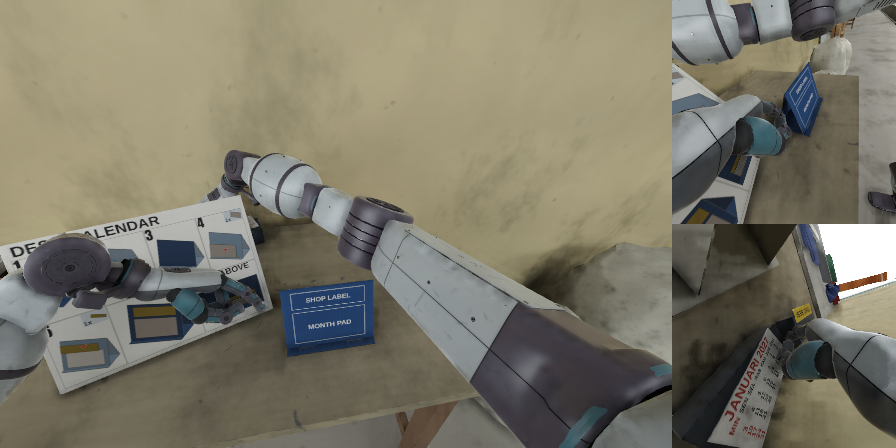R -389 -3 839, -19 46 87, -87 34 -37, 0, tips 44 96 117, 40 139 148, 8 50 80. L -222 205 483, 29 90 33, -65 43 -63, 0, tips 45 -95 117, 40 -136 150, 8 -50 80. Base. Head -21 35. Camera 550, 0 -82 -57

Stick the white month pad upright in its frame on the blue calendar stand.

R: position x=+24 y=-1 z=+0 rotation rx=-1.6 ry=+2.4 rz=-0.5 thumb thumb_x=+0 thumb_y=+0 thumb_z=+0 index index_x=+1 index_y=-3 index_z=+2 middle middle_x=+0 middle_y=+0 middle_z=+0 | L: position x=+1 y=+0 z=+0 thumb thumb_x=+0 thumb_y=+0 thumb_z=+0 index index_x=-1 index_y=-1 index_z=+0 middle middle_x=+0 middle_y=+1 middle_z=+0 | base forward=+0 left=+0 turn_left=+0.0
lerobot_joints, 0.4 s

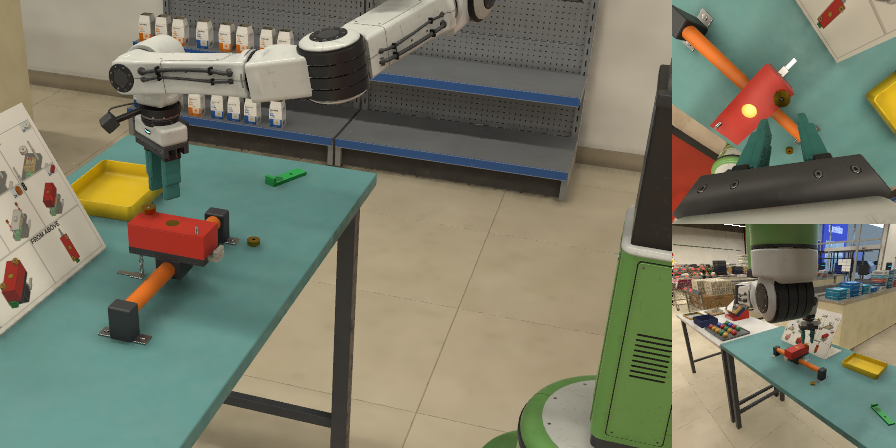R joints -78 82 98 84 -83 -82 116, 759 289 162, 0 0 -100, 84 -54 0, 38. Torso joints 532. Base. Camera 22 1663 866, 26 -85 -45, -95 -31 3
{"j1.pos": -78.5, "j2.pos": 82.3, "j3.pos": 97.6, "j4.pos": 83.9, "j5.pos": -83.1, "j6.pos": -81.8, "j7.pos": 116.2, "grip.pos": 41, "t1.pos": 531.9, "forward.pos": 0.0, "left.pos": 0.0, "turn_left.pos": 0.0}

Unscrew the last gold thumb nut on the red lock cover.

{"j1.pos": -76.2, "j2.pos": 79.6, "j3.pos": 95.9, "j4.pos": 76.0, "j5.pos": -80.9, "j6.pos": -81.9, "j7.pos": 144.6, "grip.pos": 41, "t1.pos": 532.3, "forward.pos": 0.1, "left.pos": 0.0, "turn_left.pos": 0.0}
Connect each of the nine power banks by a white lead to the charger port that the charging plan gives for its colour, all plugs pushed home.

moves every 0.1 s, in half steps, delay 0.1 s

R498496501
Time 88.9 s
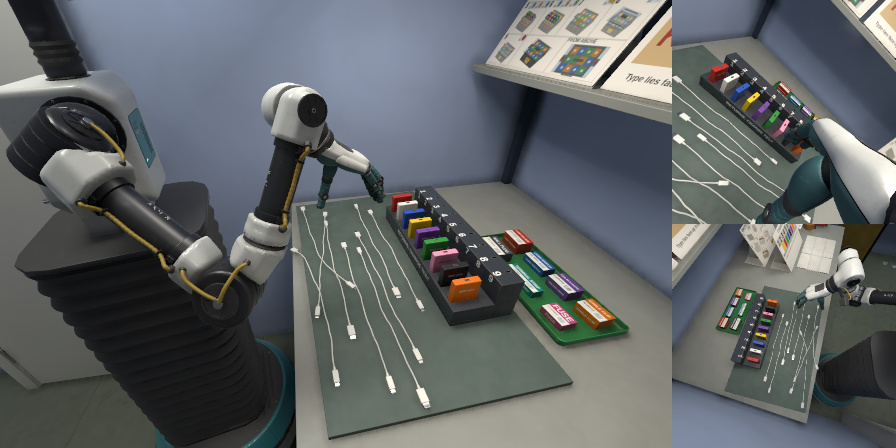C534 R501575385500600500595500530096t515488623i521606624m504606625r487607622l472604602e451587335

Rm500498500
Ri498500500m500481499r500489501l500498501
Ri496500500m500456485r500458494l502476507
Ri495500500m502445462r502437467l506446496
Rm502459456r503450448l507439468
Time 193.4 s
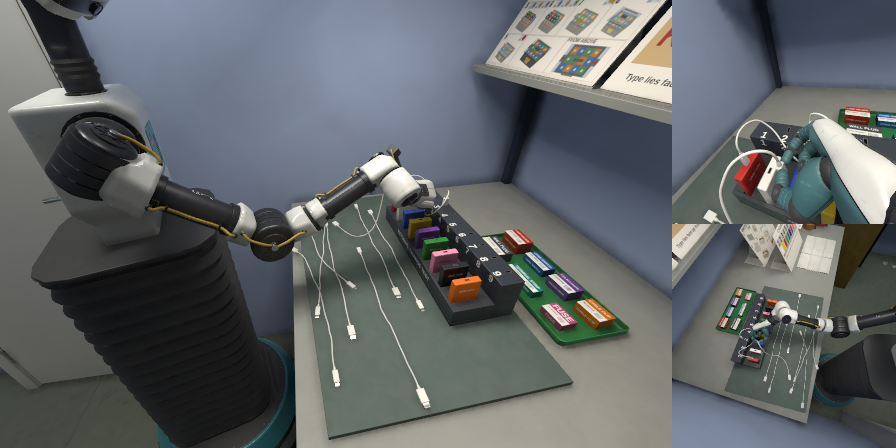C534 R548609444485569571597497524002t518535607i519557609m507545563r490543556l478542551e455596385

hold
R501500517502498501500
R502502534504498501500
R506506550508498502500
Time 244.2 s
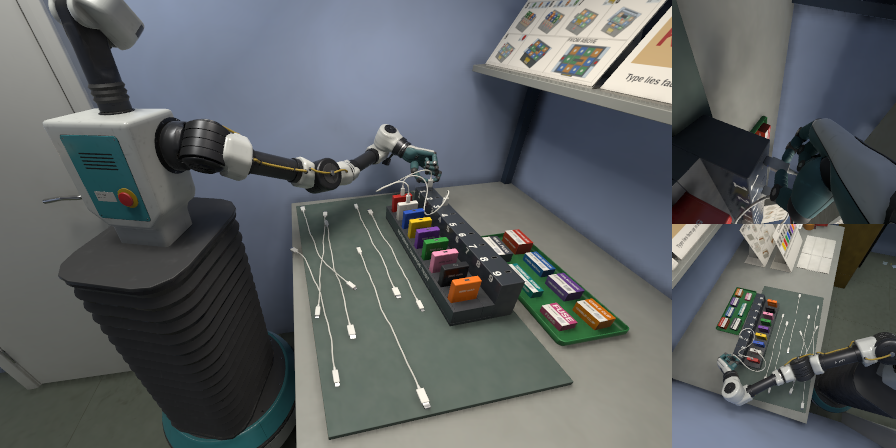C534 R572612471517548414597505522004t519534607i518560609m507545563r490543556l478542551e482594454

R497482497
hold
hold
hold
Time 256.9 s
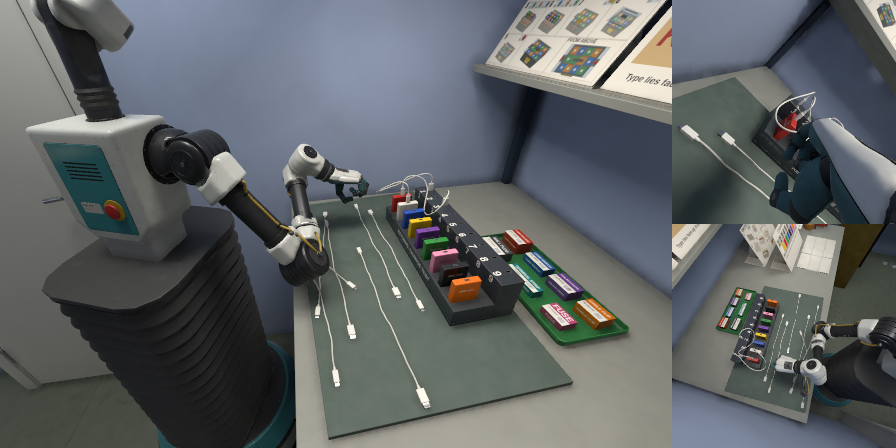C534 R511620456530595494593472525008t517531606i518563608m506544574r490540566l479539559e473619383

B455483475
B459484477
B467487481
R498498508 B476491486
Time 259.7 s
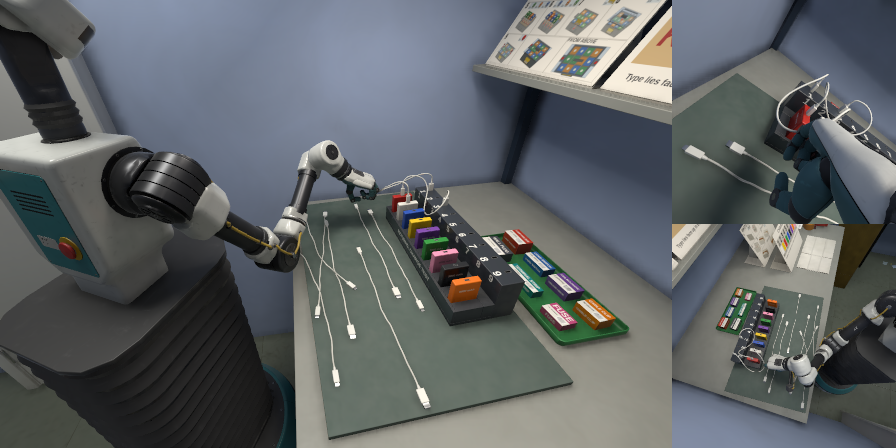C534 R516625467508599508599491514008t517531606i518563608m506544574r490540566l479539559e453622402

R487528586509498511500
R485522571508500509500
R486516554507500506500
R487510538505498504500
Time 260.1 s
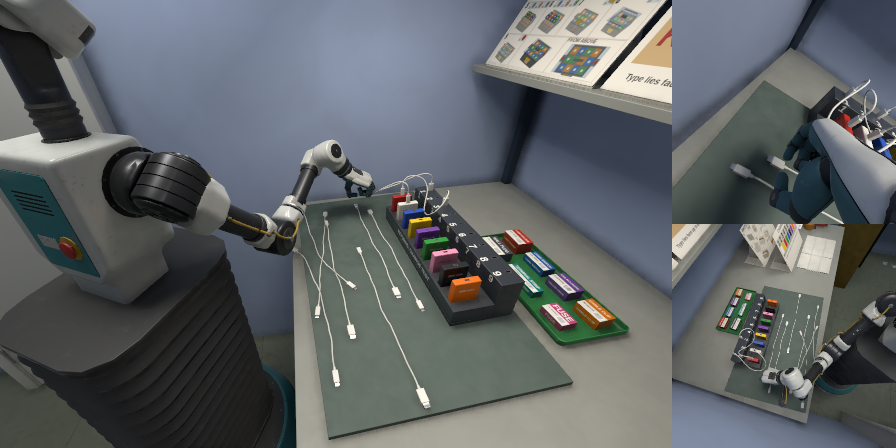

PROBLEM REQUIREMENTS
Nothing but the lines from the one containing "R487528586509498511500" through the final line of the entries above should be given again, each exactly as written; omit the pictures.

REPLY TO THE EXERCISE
R487528586509498511500
R485522571508500509500
R486516554507500506500
R487510538505498504500
Time 260.1 s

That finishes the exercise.